For the first developer, it's definitely a "no-no" in big, bold, capital, red letters. With a ring of flashing lights around them, too.
For the other steps you may be able to kludge something with dilute chemistry if you extend processing times. Essentially, all other steps are supposed to go to completion, so as long as you process long enough, you should be able to get away with a higher dilution. How much exactly? I don't know. Will diluting the color developer produce different results in terms of color balance, adjacency effects etc? Probably, yes, but will it be actually visible, or bother you...? I dunno...
thinking of ways to keep the costs down
If you want to keep cost down, shoot digital or shoot a smaller format.
A single sheet of 4x5" Ektachrome costs, what €20 or so? Trying to save a little on processing chemistry by diluting it doesn't make any sense. It's like buying a Ferrari and then asking around if it's OK to let it run on waste oil from the fryer and if the tires can be replaced by bicycle tires. It'll still be a Ferrari...

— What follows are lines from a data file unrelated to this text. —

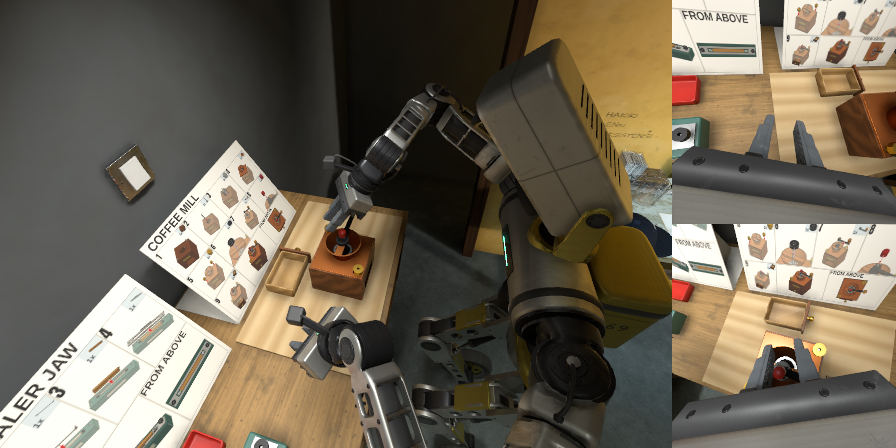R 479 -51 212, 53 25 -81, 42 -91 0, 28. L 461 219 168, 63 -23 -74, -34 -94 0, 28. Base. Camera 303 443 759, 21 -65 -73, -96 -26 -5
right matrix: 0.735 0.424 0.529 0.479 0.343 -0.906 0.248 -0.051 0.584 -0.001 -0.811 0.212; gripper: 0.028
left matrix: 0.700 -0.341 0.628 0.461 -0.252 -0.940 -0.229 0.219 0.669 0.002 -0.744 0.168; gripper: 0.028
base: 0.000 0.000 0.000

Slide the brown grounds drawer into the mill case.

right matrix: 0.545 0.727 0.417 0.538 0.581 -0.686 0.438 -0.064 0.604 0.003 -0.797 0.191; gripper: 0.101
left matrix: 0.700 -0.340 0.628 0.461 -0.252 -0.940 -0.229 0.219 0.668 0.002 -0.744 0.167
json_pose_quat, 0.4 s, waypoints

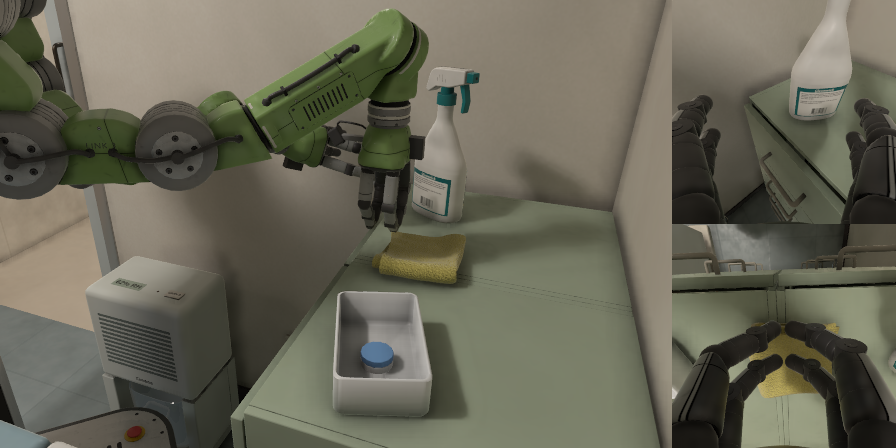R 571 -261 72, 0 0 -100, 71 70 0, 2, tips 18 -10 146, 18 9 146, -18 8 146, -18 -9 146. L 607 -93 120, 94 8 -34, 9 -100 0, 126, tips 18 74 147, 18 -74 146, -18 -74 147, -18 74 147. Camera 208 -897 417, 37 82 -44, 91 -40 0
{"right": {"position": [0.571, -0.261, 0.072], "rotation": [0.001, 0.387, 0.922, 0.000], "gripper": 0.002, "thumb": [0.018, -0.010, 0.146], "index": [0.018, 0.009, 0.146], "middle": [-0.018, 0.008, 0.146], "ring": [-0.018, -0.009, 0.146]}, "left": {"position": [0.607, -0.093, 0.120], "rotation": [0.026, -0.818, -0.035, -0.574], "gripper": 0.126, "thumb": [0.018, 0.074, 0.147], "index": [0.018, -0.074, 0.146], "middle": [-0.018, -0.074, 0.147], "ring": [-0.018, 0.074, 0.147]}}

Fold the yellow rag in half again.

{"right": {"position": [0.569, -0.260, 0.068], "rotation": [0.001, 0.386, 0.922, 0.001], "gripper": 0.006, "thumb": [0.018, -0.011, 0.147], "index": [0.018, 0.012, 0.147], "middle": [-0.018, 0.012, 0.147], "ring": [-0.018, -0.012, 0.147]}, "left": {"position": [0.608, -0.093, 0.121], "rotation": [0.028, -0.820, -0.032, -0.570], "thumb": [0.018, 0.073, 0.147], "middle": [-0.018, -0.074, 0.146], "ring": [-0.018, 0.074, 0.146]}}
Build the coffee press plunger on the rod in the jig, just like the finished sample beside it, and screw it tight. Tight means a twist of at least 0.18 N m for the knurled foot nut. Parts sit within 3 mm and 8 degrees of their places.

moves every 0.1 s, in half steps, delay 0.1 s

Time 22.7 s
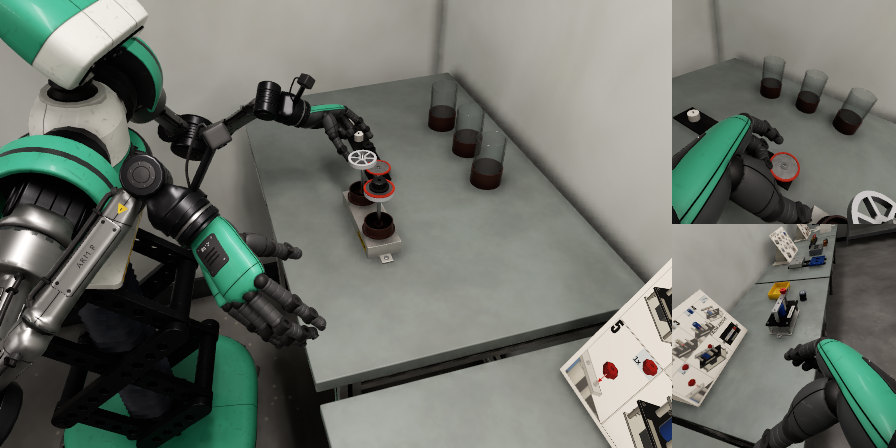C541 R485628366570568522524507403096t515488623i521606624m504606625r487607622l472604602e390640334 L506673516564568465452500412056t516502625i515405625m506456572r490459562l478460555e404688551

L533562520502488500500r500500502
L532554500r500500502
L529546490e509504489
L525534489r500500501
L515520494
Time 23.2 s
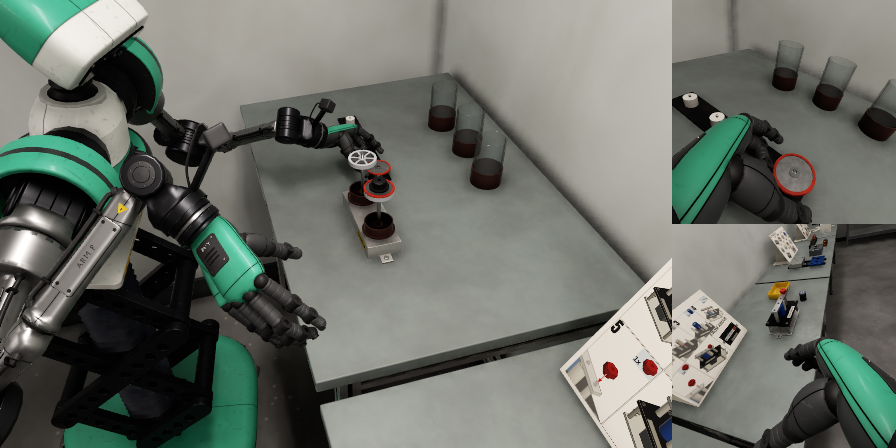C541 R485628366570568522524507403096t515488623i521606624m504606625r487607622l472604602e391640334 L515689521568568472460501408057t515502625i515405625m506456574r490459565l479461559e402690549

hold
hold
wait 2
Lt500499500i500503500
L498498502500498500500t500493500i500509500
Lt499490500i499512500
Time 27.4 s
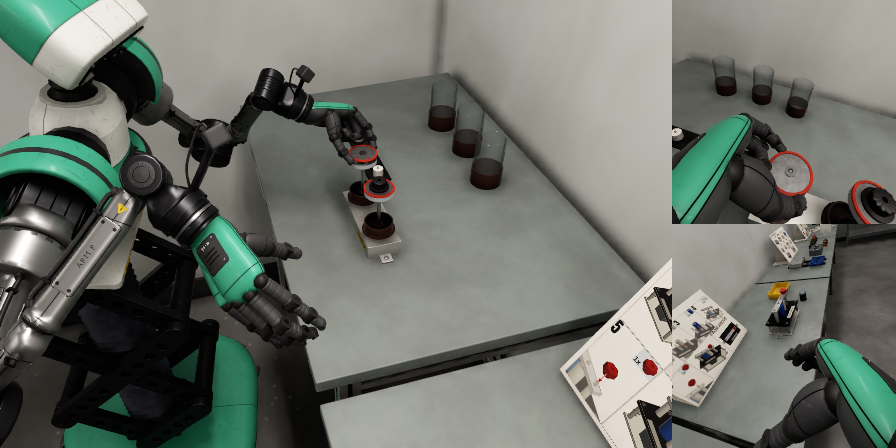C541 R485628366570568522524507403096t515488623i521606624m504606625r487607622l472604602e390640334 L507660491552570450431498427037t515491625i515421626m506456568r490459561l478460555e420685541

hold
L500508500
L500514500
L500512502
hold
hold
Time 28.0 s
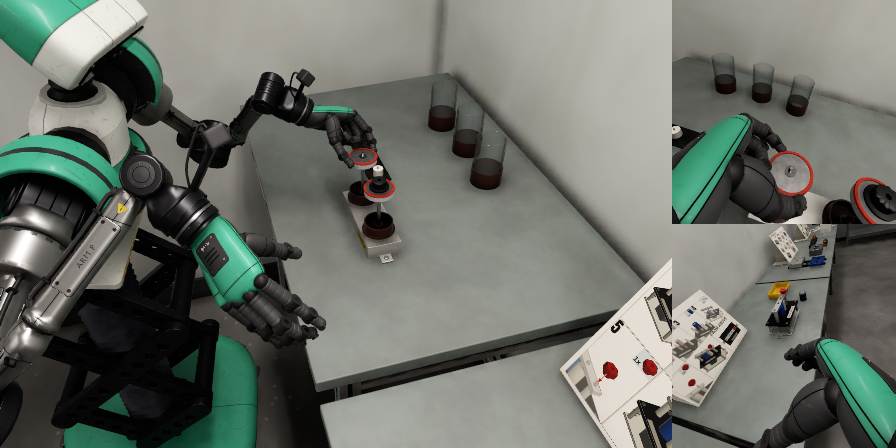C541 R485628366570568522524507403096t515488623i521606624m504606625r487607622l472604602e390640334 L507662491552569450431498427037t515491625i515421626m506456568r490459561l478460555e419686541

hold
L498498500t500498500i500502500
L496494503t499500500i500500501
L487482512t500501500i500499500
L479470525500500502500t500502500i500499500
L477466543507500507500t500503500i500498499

Is all E-6 chemistry (Bellini, Fuji Hunt etc) also one shot developer?
Fuji chemistry is essentially all designed to be replenished. I imagine the small 'hobby' kits are sold with the idea that they will be used one shot, but Fuji has always been in the volume business and that means they optimize their chemistry to work in a robust way in large volume settings. This means replenishment, but this also means high throughput. It's not something you're going to achieve at home.

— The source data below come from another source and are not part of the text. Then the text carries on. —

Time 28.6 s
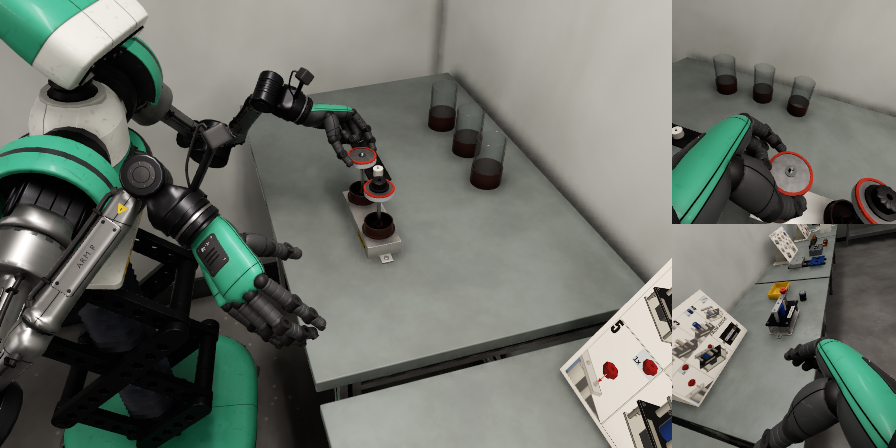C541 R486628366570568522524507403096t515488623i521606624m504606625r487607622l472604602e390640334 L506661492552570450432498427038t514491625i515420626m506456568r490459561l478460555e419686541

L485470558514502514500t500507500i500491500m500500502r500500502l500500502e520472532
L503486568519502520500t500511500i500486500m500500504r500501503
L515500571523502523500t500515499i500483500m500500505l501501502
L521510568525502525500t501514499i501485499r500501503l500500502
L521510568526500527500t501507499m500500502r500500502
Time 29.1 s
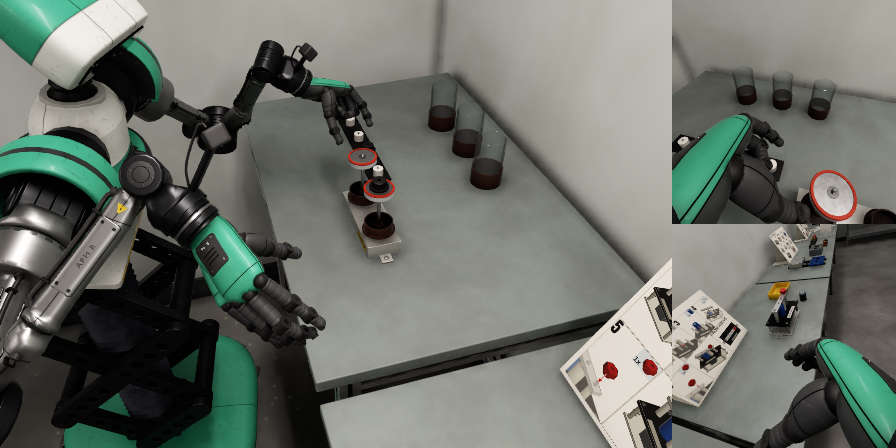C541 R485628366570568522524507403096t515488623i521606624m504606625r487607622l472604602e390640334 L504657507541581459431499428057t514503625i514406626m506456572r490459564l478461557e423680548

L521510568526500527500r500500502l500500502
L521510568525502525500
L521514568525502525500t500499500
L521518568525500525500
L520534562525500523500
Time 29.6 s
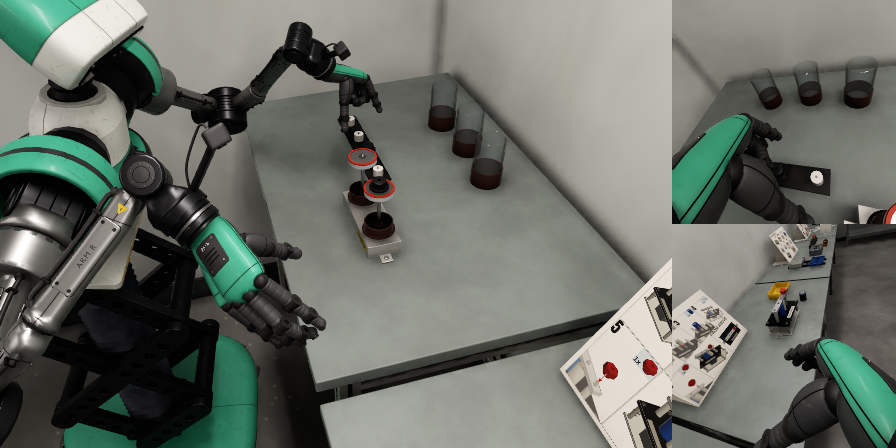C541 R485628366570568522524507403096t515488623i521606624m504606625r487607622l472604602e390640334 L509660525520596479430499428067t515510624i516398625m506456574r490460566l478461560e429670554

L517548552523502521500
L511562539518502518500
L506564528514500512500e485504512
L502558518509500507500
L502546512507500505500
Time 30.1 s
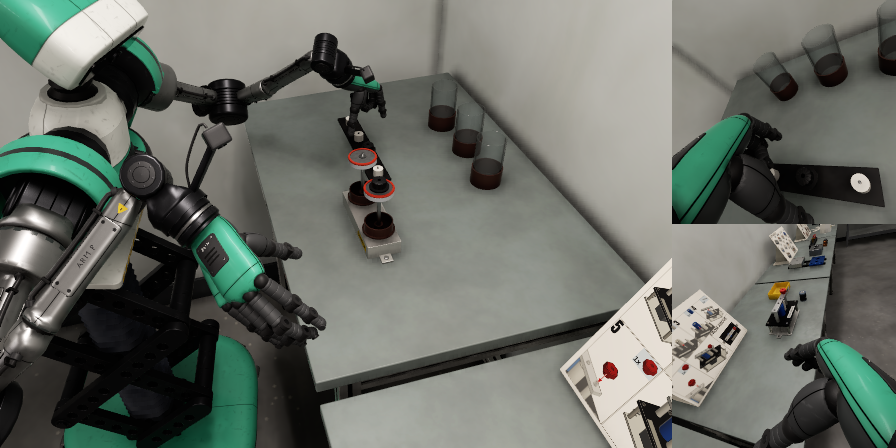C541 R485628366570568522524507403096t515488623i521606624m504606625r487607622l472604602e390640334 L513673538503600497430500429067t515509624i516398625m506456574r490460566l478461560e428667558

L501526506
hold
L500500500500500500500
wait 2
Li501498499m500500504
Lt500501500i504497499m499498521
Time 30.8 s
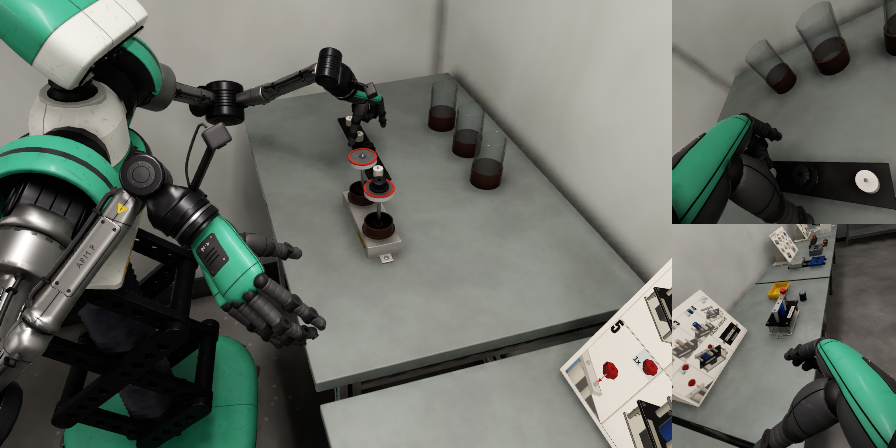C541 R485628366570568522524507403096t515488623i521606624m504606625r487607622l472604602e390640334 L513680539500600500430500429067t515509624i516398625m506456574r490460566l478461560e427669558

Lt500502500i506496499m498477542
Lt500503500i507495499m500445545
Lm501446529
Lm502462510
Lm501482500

In a home setting, what you could do is break it down into each step and then figure out for each step how to do it in an economic way.

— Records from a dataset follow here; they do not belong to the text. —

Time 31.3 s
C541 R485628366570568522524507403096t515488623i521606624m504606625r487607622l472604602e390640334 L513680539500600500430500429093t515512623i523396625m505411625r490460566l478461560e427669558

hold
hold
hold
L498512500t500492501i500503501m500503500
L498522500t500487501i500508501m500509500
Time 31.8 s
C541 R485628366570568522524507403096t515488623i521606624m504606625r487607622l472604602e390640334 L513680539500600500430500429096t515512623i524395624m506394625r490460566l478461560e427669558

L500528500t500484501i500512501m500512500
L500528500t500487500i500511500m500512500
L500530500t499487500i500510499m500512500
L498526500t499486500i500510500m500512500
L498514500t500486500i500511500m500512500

The first developer is critical in every way, so there's not much you can do about that.
The color developer is less critical than the FD, but it won't live forever. You may be able to make it last pretty long by storing in a tightly capped bottle without any air (glass, entirely full), and kept in the dark. I'd not take too many chances with it, though.
Baths like fogging, bleach, pre-bleach etc. tend to have good longevity and capacity, but it depends on the exact composition of what you've got. If and how they can be diluted, used beyond stated capacity, replaced with stuff from other kits or DIY-ed, really depends. I suppose a good PDTA C41 bleach will work for E6 as well.
Fixer is basically a pretty standard chemical and any old C41 fixer should work just fine for E6.
Stabilizer can be DIY-ed by just adding a few drops of formalin and optionally some Photoflo to demineralized water.
All this means you have to work out for the brand(s) of chemistry you intend to use how they work (the MSDS and lots of Googling will get you pretty far), what their mechanisms of degradation are, how deviations will affect the final outcome and what the options for stretching, diluting, preserving etc. are.
Maybe
@Rudeofus can offer some suggestions or rectifications on the above in terms of stretching, preserving & diluting chemistry.
But really, it's slide film...there's no fudge factor in it.